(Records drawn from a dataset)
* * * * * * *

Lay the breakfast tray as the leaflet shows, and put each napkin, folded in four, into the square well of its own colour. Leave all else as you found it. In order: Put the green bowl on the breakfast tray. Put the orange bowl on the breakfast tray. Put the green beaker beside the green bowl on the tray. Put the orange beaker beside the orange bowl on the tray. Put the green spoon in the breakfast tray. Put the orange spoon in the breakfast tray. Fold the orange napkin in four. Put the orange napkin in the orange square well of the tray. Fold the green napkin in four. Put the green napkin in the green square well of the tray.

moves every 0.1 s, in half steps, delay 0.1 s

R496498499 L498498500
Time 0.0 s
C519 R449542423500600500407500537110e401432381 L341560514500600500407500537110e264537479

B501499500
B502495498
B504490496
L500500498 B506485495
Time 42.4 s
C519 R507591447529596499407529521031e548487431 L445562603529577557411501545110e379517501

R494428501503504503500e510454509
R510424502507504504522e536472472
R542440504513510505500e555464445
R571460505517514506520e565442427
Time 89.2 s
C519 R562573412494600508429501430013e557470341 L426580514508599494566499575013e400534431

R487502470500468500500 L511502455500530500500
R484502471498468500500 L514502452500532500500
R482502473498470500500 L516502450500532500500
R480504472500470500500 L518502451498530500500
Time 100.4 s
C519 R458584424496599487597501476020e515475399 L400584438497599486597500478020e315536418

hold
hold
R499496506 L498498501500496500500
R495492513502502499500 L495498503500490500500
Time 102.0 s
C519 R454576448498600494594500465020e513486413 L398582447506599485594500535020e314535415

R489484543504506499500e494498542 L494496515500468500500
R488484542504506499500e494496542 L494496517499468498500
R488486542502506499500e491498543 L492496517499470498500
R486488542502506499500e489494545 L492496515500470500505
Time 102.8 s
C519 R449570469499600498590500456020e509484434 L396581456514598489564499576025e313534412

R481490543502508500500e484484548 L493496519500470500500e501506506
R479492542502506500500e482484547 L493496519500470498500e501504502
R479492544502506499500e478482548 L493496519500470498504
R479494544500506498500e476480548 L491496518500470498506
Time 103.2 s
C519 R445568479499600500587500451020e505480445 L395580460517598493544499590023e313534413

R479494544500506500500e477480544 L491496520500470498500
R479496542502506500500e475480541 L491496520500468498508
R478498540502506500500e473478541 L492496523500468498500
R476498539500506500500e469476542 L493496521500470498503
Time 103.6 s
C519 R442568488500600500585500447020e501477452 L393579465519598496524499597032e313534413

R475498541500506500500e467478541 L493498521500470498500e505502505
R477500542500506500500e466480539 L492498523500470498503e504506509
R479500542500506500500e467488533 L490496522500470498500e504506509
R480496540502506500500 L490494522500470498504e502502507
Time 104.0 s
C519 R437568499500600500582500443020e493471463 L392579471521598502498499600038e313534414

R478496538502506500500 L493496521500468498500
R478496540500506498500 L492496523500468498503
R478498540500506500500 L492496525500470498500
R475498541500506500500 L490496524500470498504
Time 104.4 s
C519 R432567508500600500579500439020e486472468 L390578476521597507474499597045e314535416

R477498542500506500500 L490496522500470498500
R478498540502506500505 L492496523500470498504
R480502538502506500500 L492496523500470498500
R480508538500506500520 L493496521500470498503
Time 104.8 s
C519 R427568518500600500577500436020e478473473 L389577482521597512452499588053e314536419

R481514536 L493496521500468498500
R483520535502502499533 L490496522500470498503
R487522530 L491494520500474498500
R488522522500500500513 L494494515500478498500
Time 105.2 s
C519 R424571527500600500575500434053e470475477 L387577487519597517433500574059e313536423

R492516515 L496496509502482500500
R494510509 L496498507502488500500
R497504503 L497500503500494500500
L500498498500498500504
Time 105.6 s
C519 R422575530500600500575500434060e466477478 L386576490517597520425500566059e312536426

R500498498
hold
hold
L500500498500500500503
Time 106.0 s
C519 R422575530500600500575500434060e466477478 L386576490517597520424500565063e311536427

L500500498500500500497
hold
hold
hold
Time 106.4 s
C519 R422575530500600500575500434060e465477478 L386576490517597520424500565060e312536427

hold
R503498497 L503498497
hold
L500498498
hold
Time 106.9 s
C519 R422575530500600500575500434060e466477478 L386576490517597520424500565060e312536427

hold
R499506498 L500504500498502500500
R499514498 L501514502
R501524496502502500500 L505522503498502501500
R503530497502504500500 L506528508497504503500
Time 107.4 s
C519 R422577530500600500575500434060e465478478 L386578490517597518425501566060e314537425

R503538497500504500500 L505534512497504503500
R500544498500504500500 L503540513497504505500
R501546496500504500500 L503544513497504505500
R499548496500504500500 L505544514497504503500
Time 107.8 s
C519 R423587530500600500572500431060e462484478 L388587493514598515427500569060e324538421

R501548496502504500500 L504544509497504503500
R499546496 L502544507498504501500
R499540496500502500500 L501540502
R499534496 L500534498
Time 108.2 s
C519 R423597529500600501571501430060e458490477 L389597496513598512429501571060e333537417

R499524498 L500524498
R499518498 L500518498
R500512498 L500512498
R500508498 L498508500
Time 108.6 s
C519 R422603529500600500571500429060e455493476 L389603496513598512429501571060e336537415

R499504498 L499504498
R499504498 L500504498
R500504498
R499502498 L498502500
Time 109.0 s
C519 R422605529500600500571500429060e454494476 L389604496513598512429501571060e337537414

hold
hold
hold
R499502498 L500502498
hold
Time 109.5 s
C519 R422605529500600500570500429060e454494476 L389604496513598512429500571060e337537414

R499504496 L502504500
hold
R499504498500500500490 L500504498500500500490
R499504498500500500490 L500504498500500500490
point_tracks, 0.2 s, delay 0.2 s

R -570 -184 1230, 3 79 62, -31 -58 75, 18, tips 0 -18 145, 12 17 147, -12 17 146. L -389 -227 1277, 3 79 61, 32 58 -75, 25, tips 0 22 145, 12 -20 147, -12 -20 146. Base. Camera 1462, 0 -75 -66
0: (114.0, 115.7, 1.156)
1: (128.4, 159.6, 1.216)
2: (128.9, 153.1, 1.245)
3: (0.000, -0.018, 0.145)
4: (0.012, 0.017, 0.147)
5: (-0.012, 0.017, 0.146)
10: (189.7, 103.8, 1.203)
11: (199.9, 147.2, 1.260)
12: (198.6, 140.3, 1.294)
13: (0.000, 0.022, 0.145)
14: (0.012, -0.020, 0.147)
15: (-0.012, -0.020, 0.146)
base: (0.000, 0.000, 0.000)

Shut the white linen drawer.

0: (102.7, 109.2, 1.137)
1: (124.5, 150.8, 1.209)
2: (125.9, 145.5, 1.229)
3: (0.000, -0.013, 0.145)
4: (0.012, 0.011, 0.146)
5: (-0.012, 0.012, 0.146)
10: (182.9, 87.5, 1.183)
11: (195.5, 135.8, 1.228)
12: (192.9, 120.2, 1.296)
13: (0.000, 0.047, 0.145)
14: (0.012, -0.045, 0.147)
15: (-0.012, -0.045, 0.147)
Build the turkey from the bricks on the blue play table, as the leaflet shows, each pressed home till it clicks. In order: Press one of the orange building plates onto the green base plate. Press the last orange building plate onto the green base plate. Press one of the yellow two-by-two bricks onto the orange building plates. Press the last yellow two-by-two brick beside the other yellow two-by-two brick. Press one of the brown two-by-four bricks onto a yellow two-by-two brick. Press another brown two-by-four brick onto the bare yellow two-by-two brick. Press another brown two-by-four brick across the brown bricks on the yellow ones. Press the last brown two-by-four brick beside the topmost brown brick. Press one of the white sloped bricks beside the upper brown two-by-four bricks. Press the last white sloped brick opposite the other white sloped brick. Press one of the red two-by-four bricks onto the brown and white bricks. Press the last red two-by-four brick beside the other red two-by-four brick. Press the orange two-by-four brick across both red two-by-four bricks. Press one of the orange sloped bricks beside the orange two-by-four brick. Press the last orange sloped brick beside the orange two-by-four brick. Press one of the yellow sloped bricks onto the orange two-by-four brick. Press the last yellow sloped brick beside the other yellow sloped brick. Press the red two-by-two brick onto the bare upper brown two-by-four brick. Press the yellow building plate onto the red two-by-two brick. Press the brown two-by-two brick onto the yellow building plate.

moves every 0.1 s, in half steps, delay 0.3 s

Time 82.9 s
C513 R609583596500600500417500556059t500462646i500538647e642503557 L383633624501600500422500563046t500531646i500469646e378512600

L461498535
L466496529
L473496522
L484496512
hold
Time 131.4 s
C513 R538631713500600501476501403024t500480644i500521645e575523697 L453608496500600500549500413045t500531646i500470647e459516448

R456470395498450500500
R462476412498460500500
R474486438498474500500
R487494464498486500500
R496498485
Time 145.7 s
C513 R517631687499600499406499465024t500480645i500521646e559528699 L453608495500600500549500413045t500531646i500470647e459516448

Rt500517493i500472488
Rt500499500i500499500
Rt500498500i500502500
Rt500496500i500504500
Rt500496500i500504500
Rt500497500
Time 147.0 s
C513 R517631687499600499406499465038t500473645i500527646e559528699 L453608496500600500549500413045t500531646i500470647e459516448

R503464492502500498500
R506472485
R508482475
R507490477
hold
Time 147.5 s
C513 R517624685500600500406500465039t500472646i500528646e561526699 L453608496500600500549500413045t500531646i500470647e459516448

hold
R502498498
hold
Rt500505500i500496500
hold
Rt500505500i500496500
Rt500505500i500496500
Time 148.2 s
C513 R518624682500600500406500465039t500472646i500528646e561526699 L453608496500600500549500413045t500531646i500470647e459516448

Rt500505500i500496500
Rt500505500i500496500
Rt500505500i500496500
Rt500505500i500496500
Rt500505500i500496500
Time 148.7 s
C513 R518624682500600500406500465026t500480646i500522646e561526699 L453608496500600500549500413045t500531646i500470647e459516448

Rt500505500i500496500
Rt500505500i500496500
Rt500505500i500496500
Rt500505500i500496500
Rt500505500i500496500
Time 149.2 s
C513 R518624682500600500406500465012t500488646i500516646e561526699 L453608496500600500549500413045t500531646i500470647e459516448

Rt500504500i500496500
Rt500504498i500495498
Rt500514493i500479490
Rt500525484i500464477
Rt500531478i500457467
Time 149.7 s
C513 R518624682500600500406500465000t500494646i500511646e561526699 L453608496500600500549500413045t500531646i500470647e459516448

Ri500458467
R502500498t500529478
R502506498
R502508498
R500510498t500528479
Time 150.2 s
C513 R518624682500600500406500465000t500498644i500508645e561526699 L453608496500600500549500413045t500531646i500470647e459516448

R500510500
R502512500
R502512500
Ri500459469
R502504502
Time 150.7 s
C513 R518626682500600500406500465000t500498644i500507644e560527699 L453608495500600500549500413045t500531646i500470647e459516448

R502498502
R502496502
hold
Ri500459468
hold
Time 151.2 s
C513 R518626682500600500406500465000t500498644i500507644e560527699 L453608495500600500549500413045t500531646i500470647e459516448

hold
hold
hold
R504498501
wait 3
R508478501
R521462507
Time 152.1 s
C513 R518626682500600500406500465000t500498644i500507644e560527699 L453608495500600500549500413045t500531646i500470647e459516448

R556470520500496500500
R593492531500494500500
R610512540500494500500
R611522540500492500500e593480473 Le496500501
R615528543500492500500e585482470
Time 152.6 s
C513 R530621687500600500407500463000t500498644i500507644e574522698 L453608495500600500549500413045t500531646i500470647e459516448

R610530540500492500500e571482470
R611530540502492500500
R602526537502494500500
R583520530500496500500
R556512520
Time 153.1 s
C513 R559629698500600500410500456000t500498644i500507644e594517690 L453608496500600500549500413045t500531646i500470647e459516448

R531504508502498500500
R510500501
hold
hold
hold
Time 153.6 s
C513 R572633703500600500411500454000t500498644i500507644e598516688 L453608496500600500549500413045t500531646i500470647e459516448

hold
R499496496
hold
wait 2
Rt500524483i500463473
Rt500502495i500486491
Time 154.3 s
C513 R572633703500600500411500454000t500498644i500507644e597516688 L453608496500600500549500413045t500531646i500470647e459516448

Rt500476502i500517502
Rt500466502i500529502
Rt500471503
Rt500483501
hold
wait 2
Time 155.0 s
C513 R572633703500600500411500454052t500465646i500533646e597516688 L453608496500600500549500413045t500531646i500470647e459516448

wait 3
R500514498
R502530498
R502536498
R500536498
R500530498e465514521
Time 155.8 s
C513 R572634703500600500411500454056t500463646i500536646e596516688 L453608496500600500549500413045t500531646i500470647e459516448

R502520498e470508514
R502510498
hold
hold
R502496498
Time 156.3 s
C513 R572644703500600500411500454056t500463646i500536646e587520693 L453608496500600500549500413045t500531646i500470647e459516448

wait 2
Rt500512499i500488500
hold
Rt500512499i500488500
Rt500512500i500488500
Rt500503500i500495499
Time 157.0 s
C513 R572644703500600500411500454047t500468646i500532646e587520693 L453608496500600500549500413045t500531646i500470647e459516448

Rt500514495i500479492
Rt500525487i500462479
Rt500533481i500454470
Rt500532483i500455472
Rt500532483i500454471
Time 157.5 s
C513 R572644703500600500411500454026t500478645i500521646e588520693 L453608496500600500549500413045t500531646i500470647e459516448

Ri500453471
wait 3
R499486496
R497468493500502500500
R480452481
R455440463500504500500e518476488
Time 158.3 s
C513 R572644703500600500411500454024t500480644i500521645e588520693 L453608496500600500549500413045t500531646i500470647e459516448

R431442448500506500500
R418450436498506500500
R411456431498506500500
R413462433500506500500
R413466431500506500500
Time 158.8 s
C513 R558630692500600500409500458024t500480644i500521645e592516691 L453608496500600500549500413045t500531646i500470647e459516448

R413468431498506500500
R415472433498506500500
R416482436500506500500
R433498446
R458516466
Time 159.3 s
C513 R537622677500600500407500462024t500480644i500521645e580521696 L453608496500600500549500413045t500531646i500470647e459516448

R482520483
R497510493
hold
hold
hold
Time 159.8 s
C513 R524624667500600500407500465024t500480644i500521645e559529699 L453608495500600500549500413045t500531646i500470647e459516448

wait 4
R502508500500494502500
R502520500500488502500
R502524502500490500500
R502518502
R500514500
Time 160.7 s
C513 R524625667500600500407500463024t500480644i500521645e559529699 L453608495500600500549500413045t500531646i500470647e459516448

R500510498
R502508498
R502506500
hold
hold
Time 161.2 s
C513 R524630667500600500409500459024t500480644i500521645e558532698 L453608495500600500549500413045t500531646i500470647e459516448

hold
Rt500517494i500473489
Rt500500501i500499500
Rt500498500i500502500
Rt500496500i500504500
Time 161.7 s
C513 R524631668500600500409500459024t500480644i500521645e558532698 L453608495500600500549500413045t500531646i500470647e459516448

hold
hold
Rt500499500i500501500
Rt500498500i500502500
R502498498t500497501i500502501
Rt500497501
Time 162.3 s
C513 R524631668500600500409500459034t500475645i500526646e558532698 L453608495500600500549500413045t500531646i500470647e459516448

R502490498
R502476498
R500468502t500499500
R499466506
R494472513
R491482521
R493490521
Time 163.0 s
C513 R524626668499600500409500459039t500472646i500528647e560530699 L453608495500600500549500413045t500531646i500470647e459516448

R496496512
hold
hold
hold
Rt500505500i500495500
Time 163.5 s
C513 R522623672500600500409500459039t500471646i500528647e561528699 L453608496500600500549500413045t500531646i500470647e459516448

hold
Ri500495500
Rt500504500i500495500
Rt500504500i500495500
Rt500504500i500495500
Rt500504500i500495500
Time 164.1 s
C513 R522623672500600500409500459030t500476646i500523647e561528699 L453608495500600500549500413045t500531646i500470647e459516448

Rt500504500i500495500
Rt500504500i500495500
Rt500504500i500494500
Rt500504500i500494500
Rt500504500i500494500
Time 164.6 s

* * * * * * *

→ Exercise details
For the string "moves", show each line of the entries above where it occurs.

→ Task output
moves every 0.1 s, in half steps, delay 0.1 s
moves every 0.1 s, in half steps, delay 0.3 s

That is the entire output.